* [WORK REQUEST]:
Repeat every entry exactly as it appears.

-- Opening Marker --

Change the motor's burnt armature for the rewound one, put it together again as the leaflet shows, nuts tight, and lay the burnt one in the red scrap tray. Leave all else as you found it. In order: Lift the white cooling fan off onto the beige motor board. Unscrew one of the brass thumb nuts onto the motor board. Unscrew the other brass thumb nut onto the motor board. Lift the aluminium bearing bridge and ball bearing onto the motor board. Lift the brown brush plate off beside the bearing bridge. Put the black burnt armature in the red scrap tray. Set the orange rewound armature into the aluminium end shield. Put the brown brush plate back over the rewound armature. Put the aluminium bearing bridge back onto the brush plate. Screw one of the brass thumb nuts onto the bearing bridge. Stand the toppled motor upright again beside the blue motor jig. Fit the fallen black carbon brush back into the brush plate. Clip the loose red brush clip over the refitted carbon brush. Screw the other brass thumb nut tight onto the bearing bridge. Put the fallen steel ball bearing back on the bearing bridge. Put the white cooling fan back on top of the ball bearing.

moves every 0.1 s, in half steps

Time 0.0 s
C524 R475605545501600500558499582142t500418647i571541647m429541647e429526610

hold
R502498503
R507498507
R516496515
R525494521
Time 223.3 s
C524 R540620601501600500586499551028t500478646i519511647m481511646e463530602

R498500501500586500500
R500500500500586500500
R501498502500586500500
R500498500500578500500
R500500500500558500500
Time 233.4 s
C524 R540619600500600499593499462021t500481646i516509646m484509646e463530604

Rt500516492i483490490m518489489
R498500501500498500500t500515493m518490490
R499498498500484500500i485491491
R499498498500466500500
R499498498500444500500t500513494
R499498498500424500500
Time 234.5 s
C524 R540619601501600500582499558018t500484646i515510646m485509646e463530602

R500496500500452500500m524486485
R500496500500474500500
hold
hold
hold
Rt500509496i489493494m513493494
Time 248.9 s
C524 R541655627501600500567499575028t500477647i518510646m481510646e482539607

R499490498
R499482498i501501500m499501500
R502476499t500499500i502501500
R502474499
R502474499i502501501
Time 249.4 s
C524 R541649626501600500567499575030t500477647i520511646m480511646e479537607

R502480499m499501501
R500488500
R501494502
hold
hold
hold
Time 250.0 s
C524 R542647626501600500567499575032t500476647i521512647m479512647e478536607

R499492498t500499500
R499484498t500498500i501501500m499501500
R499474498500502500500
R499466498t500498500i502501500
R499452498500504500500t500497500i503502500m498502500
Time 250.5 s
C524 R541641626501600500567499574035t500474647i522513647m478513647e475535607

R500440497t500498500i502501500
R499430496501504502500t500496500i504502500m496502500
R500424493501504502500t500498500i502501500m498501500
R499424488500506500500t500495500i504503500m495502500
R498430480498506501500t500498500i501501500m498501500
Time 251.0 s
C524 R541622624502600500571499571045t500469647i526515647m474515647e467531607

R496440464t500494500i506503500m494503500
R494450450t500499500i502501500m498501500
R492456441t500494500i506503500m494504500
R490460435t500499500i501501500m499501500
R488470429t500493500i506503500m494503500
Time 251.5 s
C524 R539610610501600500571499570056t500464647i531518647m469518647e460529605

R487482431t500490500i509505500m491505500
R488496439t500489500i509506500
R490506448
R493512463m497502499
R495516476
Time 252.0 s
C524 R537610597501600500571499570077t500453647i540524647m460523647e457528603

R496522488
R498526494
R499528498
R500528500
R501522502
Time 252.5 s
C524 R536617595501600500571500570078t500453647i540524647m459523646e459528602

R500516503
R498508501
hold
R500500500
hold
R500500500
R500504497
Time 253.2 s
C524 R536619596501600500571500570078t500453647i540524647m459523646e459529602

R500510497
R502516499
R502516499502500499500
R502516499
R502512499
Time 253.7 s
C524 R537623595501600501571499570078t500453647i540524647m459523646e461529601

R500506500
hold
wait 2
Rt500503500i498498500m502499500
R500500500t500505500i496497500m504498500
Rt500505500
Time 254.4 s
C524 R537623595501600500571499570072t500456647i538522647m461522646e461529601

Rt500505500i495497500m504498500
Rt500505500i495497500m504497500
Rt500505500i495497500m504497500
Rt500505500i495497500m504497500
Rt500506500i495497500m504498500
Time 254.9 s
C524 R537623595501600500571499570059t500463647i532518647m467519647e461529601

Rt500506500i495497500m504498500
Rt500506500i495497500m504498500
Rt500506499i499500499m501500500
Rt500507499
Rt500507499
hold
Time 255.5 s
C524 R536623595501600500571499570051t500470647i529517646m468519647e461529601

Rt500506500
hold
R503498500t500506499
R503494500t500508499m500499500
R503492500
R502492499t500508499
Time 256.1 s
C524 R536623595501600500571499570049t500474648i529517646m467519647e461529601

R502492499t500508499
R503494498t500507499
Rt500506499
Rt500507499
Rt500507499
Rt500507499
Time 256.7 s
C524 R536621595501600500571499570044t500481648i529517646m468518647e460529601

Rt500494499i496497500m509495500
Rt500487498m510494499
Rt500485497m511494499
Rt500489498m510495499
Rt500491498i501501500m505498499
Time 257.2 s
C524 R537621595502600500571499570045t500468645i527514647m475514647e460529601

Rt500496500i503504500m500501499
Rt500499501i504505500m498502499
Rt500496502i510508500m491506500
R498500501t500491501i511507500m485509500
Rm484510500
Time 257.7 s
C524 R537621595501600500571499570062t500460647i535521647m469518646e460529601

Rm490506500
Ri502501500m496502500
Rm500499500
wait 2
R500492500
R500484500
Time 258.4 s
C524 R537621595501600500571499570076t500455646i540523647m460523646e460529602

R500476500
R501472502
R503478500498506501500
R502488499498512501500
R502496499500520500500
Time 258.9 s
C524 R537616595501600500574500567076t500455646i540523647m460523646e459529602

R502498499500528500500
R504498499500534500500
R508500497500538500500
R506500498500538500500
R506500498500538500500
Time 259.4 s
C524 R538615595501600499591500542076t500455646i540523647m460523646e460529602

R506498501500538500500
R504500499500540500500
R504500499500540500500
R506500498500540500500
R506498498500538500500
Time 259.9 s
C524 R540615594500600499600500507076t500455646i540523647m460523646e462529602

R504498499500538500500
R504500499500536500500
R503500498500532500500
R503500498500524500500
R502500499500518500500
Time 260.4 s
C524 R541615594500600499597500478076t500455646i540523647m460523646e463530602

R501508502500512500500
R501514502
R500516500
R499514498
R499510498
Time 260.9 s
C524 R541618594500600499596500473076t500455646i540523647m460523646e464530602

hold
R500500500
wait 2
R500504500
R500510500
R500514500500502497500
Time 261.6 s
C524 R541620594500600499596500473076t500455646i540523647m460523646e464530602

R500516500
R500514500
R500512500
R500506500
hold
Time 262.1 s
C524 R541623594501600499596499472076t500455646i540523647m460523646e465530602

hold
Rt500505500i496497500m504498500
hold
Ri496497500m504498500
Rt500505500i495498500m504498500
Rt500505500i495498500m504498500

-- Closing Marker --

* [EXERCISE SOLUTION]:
Change the motor's burnt armature for the rewound one, put it together again as the leaflet shows, nuts tight, and lay the burnt one in the red scrap tray. Leave all else as you found it. In order: Lift the white cooling fan off onto the beige motor board. Unscrew one of the brass thumb nuts onto the motor board. Unscrew the other brass thumb nut onto the motor board. Lift the aluminium bearing bridge and ball bearing onto the motor board. Lift the brown brush plate off beside the bearing bridge. Put the black burnt armature in the red scrap tray. Set the orange rewound armature into the aluminium end shield. Put the brown brush plate back over the rewound armature. Put the aluminium bearing bridge back onto the brush plate. Screw one of the brass thumb nuts onto the bearing bridge. Stand the toppled motor upright again beside the blue motor jig. Fit the fallen black carbon brush back into the brush plate. Clip the loose red brush clip over the refitted carbon brush. Screw the other brass thumb nut tight onto the bearing bridge. Put the fallen steel ball bearing back on the bearing bridge. Put the white cooling fan back on top of the ball bearing.

moves every 0.1 s, in half steps

Time 0.0 s
C524 R475605545501600500558499582142t500418647i571541647m429541647e429526610

hold
R502498503
R507498507
R516496515
R525494521
Time 223.3 s
C524 R540620601501600500586499551028t500478646i519511647m481511646e463530602

R498500501500586500500
R500500500500586500500
R501498502500586500500
R500498500500578500500
R500500500500558500500
Time 233.4 s
C524 R540619600500600499593499462021t500481646i516509646m484509646e463530604

Rt500516492i483490490m518489489
R498500501500498500500t500515493m518490490
R499498498500484500500i485491491
R499498498500466500500
R499498498500444500500t500513494
R499498498500424500500
Time 234.5 s
C524 R540619601501600500582499558018t500484646i515510646m485509646e463530602

R500496500500452500500m524486485
R500496500500474500500
hold
hold
hold
Rt500509496i489493494m513493494
Time 248.9 s
C524 R541655627501600500567499575028t500477647i518510646m481510646e482539607

R499490498
R499482498i501501500m499501500
R502476499t500499500i502501500
R502474499
R502474499i502501501
Time 249.4 s
C524 R541649626501600500567499575030t500477647i520511646m480511646e479537607

R502480499m499501501
R500488500
R501494502
hold
hold
hold
Time 250.0 s
C524 R542647626501600500567499575032t500476647i521512647m479512647e478536607

R499492498t500499500
R499484498t500498500i501501500m499501500
R499474498500502500500
R499466498t500498500i502501500
R499452498500504500500t500497500i503502500m498502500
Time 250.5 s
C524 R541641626501600500567499574035t500474647i522513647m478513647e475535607

R500440497t500498500i502501500
R499430496501504502500t500496500i504502500m496502500
R500424493501504502500t500498500i502501500m498501500
R499424488500506500500t500495500i504503500m495502500
R498430480498506501500t500498500i501501500m498501500
Time 251.0 s
C524 R541622624502600500571499571045t500469647i526515647m474515647e467531607

R496440464t500494500i506503500m494503500
R494450450t500499500i502501500m498501500
R492456441t500494500i506503500m494504500
R490460435t500499500i501501500m499501500
R488470429t500493500i506503500m494503500
Time 251.5 s
C524 R539610610501600500571499570056t500464647i531518647m469518647e460529605

R487482431t500490500i509505500m491505500
R488496439t500489500i509506500
R490506448
R493512463m497502499
R495516476
Time 252.0 s
C524 R537610597501600500571499570077t500453647i540524647m460523647e457528603

R496522488
R498526494
R499528498
R500528500
R501522502
Time 252.5 s
C524 R536617595501600500571500570078t500453647i540524647m459523646e459528602

R500516503
R498508501
hold
R500500500
hold
R500500500
R500504497
Time 253.2 s
C524 R536619596501600500571500570078t500453647i540524647m459523646e459529602

R500510497
R502516499
R502516499502500499500
R502516499
R502512499
Time 253.7 s
C524 R537623595501600501571499570078t500453647i540524647m459523646e461529601

R500506500
hold
wait 2
Rt500503500i498498500m502499500
R500500500t500505500i496497500m504498500
Rt500505500
Time 254.4 s
C524 R537623595501600500571499570072t500456647i538522647m461522646e461529601

Rt500505500i495497500m504498500
Rt500505500i495497500m504497500
Rt500505500i495497500m504497500
Rt500505500i495497500m504497500
Rt500506500i495497500m504498500
Time 254.9 s
C524 R537623595501600500571499570059t500463647i532518647m467519647e461529601

Rt500506500i495497500m504498500
Rt500506500i495497500m504498500
Rt500506499i499500499m501500500
Rt500507499
Rt500507499
hold
Time 255.5 s
C524 R536623595501600500571499570051t500470647i529517646m468519647e461529601

Rt500506500
hold
R503498500t500506499
R503494500t500508499m500499500
R503492500
R502492499t500508499
Time 256.1 s
C524 R536623595501600500571499570049t500474648i529517646m467519647e461529601

R502492499t500508499
R503494498t500507499
Rt500506499
Rt500507499
Rt500507499
Rt500507499
Time 256.7 s
C524 R536621595501600500571499570044t500481648i529517646m468518647e460529601

Rt500494499i496497500m509495500
Rt500487498m510494499
Rt500485497m511494499
Rt500489498m510495499
Rt500491498i501501500m505498499
Time 257.2 s
C524 R537621595502600500571499570045t500468645i527514647m475514647e460529601

Rt500496500i503504500m500501499
Rt500499501i504505500m498502499
Rt500496502i510508500m491506500
R498500501t500491501i511507500m485509500
Rm484510500
Time 257.7 s
C524 R537621595501600500571499570062t500460647i535521647m469518646e460529601

Rm490506500
Ri502501500m496502500
Rm500499500
wait 2
R500492500
R500484500
Time 258.4 s
C524 R537621595501600500571499570076t500455646i540523647m460523646e460529602

R500476500
R501472502
R503478500498506501500
R502488499498512501500
R502496499500520500500
Time 258.9 s
C524 R537616595501600500574500567076t500455646i540523647m460523646e459529602

R502498499500528500500
R504498499500534500500
R508500497500538500500
R506500498500538500500
R506500498500538500500
Time 259.4 s
C524 R538615595501600499591500542076t500455646i540523647m460523646e460529602

R506498501500538500500
R504500499500540500500
R504500499500540500500
R506500498500540500500
R506498498500538500500
Time 259.9 s
C524 R540615594500600499600500507076t500455646i540523647m460523646e462529602

R504498499500538500500
R504500499500536500500
R503500498500532500500
R503500498500524500500
R502500499500518500500
Time 260.4 s
C524 R541615594500600499597500478076t500455646i540523647m460523646e463530602

R501508502500512500500
R501514502
R500516500
R499514498
R499510498
Time 260.9 s
C524 R541618594500600499596500473076t500455646i540523647m460523646e464530602

hold
R500500500
wait 2
R500504500
R500510500
R500514500500502497500
Time 261.6 s
C524 R541620594500600499596500473076t500455646i540523647m460523646e464530602

R500516500
R500514500
R500512500
R500506500
hold
Time 262.1 s
C524 R541623594501600499596499472076t500455646i540523647m460523646e465530602

hold
Rt500505500i496497500m504498500
hold
Ri496497500m504498500
Rt500505500i495498500m504498500
Rt500505500i495498500m504498500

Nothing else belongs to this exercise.